Dreaming up the idea was simple; carrying through hasn't been. "I was naive," said Simpson, 63, a burly, white-bearded man. "I mean, it may be mere dirt, but you can't just send it from here to there. Oh, no."

His soil collection drive became a years-long odyssey involving crabby customs officials, fine-print regulations and byzantine bureaucracies, not the least of which were in his own country. His dirt shipments have been scrutinized by the U.S. Department of Agriculture, which baked each sample at 500 degrees for 45 minutes to remove any contaminants.

When it came to the troublesome list of nations under U.S. embargoes, such as Cuba, Syria and Iran, the Treasury Department's Foreign Assets Control office got involved. From its perspective, the soil was a potential asset, which required a special license to collect.

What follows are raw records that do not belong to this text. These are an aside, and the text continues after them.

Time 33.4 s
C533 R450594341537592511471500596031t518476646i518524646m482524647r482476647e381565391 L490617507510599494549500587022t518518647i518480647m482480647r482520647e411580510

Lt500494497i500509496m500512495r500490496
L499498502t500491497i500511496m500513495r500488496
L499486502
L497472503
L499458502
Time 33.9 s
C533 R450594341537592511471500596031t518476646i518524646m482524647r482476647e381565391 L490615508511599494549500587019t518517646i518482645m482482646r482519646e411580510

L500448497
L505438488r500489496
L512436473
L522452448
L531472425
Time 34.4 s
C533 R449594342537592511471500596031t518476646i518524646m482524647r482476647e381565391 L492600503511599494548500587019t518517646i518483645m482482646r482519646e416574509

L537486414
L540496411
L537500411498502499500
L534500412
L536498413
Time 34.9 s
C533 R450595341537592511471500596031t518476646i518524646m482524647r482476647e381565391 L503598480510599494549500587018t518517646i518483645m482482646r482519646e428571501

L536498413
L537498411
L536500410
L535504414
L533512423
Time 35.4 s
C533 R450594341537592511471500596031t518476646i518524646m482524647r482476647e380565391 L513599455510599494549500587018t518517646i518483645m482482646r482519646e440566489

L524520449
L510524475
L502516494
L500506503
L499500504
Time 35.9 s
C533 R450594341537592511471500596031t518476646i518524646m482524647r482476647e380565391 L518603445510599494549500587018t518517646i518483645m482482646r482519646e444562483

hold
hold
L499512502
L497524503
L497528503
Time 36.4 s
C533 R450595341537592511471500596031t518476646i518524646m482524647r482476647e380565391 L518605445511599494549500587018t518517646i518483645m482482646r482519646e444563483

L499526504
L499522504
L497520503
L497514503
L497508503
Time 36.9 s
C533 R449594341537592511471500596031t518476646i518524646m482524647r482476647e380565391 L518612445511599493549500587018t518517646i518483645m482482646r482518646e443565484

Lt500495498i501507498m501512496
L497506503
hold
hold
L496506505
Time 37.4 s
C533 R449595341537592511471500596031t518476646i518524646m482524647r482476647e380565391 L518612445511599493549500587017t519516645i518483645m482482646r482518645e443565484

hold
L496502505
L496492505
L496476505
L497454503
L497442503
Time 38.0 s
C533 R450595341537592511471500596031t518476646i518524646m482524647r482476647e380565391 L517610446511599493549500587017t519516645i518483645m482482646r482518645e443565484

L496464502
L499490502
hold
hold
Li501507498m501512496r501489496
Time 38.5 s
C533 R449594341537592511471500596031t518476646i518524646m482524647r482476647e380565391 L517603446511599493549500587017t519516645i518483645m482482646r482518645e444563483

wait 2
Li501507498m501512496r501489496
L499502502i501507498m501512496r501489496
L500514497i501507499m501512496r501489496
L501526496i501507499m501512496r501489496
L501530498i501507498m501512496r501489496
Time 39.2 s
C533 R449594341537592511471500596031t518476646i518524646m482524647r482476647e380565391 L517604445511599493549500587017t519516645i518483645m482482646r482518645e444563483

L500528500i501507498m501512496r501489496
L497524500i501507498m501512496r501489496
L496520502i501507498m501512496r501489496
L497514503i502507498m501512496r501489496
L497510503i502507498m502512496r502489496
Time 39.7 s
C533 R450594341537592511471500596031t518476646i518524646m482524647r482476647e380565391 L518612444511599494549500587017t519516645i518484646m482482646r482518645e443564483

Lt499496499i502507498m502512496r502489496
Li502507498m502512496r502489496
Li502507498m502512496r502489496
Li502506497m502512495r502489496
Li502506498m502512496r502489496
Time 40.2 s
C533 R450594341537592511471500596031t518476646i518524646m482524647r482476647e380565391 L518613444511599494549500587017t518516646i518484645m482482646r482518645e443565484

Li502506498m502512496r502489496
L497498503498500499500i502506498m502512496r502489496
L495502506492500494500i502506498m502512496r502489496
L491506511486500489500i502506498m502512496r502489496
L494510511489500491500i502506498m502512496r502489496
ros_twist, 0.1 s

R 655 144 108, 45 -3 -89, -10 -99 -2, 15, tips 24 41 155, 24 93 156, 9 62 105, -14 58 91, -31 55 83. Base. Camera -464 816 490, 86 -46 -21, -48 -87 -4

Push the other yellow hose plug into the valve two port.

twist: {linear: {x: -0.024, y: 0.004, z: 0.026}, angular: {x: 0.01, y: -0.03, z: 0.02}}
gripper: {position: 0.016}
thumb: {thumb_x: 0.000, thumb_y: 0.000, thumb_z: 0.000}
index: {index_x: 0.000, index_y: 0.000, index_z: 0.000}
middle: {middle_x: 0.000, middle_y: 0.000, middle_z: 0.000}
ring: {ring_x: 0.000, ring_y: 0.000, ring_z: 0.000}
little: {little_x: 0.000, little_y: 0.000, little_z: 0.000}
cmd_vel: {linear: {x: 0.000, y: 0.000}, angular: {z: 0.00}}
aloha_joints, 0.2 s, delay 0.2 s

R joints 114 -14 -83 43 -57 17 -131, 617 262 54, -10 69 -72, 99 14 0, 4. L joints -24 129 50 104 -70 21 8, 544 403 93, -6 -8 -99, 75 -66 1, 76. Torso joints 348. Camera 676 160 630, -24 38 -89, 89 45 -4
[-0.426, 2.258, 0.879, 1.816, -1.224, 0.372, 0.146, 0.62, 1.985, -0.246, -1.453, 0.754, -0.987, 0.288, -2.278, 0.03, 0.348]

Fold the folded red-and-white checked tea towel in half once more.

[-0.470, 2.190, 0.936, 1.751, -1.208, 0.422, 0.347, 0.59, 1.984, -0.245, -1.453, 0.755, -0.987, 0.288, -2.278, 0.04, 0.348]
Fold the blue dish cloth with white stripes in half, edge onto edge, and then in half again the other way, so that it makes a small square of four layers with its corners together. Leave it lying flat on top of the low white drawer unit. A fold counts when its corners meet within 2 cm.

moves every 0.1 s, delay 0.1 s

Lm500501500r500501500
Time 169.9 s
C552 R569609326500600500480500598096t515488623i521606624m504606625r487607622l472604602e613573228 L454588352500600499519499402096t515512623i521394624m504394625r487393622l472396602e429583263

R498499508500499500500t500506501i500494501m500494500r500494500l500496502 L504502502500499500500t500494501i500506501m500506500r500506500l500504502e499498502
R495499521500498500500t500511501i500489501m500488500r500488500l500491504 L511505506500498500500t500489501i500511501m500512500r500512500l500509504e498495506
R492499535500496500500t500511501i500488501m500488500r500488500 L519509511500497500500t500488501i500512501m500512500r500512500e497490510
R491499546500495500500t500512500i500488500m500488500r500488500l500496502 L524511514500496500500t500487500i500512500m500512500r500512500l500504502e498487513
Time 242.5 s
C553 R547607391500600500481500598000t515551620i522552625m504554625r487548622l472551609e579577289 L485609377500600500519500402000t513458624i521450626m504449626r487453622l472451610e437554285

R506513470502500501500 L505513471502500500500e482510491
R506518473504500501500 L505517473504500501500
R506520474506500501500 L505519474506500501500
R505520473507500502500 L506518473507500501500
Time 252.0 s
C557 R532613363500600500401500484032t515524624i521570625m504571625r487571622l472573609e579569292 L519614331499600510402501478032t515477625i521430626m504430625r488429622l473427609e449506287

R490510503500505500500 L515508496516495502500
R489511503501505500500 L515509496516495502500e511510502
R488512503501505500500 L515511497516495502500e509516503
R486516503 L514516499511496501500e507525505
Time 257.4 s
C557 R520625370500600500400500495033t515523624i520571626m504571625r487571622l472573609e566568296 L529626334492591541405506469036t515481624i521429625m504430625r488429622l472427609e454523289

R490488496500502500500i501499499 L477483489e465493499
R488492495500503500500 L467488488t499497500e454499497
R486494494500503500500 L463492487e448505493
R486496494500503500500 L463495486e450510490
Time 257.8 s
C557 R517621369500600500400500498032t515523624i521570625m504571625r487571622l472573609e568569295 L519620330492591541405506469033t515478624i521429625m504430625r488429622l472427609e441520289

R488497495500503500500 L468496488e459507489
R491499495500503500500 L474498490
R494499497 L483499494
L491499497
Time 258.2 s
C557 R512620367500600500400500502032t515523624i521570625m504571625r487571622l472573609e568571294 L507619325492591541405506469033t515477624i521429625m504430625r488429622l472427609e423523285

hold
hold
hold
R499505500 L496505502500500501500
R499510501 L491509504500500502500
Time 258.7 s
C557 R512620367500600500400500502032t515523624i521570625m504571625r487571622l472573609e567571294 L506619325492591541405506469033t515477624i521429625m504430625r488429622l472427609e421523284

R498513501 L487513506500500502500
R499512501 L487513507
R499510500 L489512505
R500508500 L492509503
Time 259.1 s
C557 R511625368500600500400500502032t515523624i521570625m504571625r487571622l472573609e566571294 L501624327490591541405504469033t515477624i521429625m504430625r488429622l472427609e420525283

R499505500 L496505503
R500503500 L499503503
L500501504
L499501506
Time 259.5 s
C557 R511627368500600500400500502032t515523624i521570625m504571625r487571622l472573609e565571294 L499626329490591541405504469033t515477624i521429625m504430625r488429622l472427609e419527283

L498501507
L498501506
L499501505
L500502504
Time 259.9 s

Simpson couldn't afford to go and fetch the dirt himself. It came to him through a phalanx of vacationers, vagabonds, workers for nongovernmental organizations, inspired locals and some 60 embassy officials. They were people who either immediately grasped Simpson's vision or were keen for a bit of adventure. Simpson calls them "quiet crusaders."

Since 2002, the artist says, he has logged 12,000 hours and spent $250,000 on his project — including $25,000 on postage alone — mostly through loans and money earned through his art sales.

Working the phones, writing letters, coordinating volunteers, Simpson built up his soil bank slowly, patiently crossing off each contributing country like an inmate marking time. Finally, only one nation remained: North Korea.

Simpson had little hope of piercing the isolationist regime. But then he got lucky. He met a travel agent who did business with Pyongyang and who persuaded officials to permit the taking of a sample.

This was one trip the artist knew he had to make himself. Simpson recently sat in an airport lounge in Seoul on his way to Pyongyang, and it was clear that the years of work haven't dimmed his enthusiasm. "This is for Kim Jong Il," he said, producing a vial of Common Ground dirt from numerous nations he wanted to present to the reclusive North Korean leader as a gesture. "Do you think I can get it to him?"


The samples were collected in nations at peace and at war. Simpson recalls the U.S. helicopter pilot who scooped up soil from Iraq in 2005.

Simpson's volunteer collector approached the pilot in Kuwait, who offered to set down his chopper in the Iraqi desert. The collector later wrote Simpson of the exchange: " 'Are you crazy? I mean, they're shooting helicopters down right and left, and you're going to stop for dirt?' So he stopped in Basra, just for the dirt."

Simpson's website,, documents "the torturous route that the soil must take to reach the artist."

The gathered soil is as varied as its sources — orange sand from Qatar, black loam from Bulgaria, rich soil from former slave-trading ports in Cape Verde. The samples are pink, gray, brown and red — some dull, others twinkling with fool's gold.

Some samples carry only general explanations of where they came from: a "coastal area in Australia," "forest by a train station in Belarus," "a deserted house in Luxembourg" and "the home of a friend in Croatia."